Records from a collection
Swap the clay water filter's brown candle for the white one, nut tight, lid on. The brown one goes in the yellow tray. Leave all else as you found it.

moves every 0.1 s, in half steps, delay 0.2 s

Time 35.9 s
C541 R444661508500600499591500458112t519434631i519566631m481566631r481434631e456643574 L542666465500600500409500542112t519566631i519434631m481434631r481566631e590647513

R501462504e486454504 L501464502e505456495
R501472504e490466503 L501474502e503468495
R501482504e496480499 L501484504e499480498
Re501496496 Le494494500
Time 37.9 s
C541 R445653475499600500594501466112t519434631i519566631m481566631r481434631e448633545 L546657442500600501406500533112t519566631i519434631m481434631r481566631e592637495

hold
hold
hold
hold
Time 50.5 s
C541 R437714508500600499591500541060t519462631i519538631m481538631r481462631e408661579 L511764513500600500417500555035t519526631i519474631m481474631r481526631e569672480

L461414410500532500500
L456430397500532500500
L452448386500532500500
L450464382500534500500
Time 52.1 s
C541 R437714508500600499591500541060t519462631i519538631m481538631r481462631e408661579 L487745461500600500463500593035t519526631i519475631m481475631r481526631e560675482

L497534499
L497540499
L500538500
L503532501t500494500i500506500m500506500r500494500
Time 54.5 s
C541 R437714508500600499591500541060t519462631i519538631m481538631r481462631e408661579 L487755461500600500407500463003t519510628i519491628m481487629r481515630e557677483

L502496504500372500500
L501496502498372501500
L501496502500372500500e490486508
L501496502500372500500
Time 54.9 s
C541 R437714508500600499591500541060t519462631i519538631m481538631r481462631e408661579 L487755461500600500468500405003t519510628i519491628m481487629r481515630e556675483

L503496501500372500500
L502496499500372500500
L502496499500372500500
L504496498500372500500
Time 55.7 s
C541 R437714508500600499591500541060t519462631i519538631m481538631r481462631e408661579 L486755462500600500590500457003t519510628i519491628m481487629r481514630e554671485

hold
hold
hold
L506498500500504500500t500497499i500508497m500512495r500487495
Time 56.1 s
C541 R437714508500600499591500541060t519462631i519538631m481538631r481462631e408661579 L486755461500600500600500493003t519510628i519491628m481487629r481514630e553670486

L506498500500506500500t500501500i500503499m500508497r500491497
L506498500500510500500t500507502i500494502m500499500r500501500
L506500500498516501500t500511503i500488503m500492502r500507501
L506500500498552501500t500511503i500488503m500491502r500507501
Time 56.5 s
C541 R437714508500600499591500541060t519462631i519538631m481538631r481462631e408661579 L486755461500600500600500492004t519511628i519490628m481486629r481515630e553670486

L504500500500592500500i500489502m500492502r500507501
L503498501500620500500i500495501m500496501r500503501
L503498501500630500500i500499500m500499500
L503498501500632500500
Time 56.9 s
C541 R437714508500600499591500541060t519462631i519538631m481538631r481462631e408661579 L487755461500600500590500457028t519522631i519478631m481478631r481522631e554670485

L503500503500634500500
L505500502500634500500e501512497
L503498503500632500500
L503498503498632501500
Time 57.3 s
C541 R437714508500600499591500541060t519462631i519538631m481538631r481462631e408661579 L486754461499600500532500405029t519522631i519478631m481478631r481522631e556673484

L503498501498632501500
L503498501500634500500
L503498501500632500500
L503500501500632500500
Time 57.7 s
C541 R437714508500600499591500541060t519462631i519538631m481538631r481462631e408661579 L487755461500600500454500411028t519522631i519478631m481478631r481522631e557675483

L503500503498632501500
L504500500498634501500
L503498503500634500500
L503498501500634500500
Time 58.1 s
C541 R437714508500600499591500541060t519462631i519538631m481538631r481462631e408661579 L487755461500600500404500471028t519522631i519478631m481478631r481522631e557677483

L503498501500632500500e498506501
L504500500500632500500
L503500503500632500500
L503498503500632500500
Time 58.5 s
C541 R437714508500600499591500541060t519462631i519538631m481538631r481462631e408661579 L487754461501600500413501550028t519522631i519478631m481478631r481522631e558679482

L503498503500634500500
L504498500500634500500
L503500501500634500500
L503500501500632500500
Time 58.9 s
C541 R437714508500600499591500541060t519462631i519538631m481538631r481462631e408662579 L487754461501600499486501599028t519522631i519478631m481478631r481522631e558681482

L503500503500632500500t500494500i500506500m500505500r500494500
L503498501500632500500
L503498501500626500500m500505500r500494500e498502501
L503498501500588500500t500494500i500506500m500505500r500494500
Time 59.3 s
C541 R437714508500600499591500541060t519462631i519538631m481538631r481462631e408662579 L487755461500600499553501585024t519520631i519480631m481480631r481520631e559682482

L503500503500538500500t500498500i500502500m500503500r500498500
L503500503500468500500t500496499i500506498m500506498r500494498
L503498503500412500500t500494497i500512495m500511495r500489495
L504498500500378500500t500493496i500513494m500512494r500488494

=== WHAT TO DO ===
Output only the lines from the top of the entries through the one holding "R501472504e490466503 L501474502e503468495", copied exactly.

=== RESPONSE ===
Swap the clay water filter's brown candle for the white one, nut tight, lid on. The brown one goes in the yellow tray. Leave all else as you found it.

moves every 0.1 s, in half steps, delay 0.2 s

Time 35.9 s
C541 R444661508500600499591500458112t519434631i519566631m481566631r481434631e456643574 L542666465500600500409500542112t519566631i519434631m481434631r481566631e590647513

R501462504e486454504 L501464502e505456495
R501472504e490466503 L501474502e503468495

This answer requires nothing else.